In light of last night's holding, I felt a step closer to that dream of bringing baby home. But I've been wondering: suppose I do bring home the happy, healthy, perfect little Alder we've all been hoping and praying for. What then? For the first time in my life, I've grappled with the reality that, even if this specific circumstance turns out "well," the suffering won't stop. Walking on this earth means suffering is inevitable. My heart will break. Hearts around me will break. The end of the story is universally true: we all die. Happily ever after isn't achievable while I'm still here. What do I even do with that? Yesterday's study began to answer the question for me:
"For as the rain and the snow come down from heaven and do not return there but water the earth, making it bring forth and sprout, giving seed to the sower and bread to the eater, so shall my word be that goes out from my mouth; it shall not return to me empty, but it shall accomplish that which I purpose, and shall succeed in the thing for which I sent it. (Isaiah 55:10-11)

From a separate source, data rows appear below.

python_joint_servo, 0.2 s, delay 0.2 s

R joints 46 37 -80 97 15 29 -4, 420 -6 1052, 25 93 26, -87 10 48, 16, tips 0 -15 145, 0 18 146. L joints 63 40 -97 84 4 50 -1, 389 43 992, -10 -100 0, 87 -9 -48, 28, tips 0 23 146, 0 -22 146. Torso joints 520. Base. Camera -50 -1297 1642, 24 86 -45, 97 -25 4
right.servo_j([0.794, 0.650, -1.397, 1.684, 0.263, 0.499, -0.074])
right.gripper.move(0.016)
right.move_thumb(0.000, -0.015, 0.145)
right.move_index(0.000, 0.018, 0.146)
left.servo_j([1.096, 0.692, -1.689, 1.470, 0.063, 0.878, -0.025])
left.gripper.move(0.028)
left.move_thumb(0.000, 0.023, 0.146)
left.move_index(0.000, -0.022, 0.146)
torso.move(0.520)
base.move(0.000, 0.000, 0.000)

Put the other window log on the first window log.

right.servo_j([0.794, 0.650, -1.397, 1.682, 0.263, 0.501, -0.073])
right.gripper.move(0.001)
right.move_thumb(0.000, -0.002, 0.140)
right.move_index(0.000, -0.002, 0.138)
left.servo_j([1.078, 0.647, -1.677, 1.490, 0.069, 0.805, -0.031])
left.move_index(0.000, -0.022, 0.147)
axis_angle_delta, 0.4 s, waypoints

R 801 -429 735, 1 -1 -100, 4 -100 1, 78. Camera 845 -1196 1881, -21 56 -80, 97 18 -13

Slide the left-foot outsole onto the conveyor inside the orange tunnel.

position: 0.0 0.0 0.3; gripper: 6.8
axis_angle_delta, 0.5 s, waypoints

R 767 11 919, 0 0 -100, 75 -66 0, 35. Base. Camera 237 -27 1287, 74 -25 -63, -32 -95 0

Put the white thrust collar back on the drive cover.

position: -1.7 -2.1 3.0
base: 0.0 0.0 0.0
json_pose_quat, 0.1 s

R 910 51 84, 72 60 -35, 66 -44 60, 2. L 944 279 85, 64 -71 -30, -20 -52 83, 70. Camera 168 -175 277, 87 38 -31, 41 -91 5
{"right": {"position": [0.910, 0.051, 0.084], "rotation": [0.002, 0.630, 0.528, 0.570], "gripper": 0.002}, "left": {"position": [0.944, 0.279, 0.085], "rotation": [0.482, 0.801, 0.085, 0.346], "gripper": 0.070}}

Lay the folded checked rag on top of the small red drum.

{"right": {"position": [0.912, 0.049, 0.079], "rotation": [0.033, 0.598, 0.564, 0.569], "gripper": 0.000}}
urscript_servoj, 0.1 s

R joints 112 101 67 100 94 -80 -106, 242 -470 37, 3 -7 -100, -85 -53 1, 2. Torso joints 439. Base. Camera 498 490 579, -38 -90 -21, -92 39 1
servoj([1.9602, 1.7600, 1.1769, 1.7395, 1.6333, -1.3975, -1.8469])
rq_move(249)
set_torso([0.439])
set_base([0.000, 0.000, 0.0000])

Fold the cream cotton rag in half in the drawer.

In my forgetfulness, the Lord needs to keep reminding me that, though we suffer, we do not suffer in vain. This breaking isn't just a breaking, but a filling back up again. In the very darkest hours of this journey, Jesus has felt the very closest. Though I would not wish this or want any of this cup, He has given it and from it I have received life, and life to the fullest. I have tasted His goodness and it is so, so sweet! I want to share it and proclaim it and savour it forever. That. That is, in part, why I suffer. I have seen God's faithfulness in our circumstances; He is crafting what the enemy intended for evil and turning it into our greatest good and His highest glory. What feels like loss is merely veiled gain. Not just for our family, but for the world around us. . .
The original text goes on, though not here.